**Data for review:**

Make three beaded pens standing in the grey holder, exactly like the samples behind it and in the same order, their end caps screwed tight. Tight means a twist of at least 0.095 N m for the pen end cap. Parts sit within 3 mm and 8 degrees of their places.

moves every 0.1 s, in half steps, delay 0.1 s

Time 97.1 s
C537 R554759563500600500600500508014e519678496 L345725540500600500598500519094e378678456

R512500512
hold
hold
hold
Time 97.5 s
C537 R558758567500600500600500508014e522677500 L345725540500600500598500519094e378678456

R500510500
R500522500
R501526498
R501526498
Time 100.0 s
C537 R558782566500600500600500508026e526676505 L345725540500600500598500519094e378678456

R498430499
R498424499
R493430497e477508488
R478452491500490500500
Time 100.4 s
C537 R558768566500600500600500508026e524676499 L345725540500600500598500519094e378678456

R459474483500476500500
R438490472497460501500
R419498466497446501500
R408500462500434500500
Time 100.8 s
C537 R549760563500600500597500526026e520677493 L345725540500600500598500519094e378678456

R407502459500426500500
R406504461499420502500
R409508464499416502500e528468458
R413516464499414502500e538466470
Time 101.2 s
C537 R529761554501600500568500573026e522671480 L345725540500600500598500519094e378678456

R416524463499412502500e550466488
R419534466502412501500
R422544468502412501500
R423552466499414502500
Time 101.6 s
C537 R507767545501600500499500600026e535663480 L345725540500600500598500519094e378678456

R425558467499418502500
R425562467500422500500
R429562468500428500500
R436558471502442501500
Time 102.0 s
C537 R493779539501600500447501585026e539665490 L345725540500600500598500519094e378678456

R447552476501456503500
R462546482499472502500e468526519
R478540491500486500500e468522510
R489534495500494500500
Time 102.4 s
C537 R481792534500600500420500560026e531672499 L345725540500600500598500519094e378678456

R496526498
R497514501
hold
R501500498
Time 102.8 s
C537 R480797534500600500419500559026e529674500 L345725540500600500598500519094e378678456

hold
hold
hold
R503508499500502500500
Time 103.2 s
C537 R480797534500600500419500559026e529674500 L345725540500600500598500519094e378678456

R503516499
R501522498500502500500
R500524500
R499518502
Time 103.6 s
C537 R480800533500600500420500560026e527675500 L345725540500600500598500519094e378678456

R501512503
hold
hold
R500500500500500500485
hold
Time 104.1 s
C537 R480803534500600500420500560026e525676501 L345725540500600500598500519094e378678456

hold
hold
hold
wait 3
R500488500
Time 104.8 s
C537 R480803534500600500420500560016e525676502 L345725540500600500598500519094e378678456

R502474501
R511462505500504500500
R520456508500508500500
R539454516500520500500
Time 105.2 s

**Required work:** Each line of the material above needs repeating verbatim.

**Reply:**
Make three beaded pens standing in the grey holder, exactly like the samples behind it and in the same order, their end caps screwed tight. Tight means a twist of at least 0.095 N m for the pen end cap. Parts sit within 3 mm and 8 degrees of their places.

moves every 0.1 s, in half steps, delay 0.1 s

Time 97.1 s
C537 R554759563500600500600500508014e519678496 L345725540500600500598500519094e378678456

R512500512
hold
hold
hold
Time 97.5 s
C537 R558758567500600500600500508014e522677500 L345725540500600500598500519094e378678456

R500510500
R500522500
R501526498
R501526498
Time 100.0 s
C537 R558782566500600500600500508026e526676505 L345725540500600500598500519094e378678456

R498430499
R498424499
R493430497e477508488
R478452491500490500500
Time 100.4 s
C537 R558768566500600500600500508026e524676499 L345725540500600500598500519094e378678456

R459474483500476500500
R438490472497460501500
R419498466497446501500
R408500462500434500500
Time 100.8 s
C537 R549760563500600500597500526026e520677493 L345725540500600500598500519094e378678456

R407502459500426500500
R406504461499420502500
R409508464499416502500e528468458
R413516464499414502500e538466470
Time 101.2 s
C537 R529761554501600500568500573026e522671480 L345725540500600500598500519094e378678456

R416524463499412502500e550466488
R419534466502412501500
R422544468502412501500
R423552466499414502500
Time 101.6 s
C537 R507767545501600500499500600026e535663480 L345725540500600500598500519094e378678456

R425558467499418502500
R425562467500422500500
R429562468500428500500
R436558471502442501500
Time 102.0 s
C537 R493779539501600500447501585026e539665490 L345725540500600500598500519094e378678456

R447552476501456503500
R462546482499472502500e468526519
R478540491500486500500e468522510
R489534495500494500500
Time 102.4 s
C537 R481792534500600500420500560026e531672499 L345725540500600500598500519094e378678456

R496526498
R497514501
hold
R501500498
Time 102.8 s
C537 R480797534500600500419500559026e529674500 L345725540500600500598500519094e378678456

hold
hold
hold
R503508499500502500500
Time 103.2 s
C537 R480797534500600500419500559026e529674500 L345725540500600500598500519094e378678456

R503516499
R501522498500502500500
R500524500
R499518502
Time 103.6 s
C537 R480800533500600500420500560026e527675500 L345725540500600500598500519094e378678456

R501512503
hold
hold
R500500500500500500485
hold
Time 104.1 s
C537 R480803534500600500420500560026e525676501 L345725540500600500598500519094e378678456

hold
hold
hold
wait 3
R500488500
Time 104.8 s
C537 R480803534500600500420500560016e525676502 L345725540500600500598500519094e378678456

R502474501
R511462505500504500500
R520456508500508500500
R539454516500520500500
Time 105.2 s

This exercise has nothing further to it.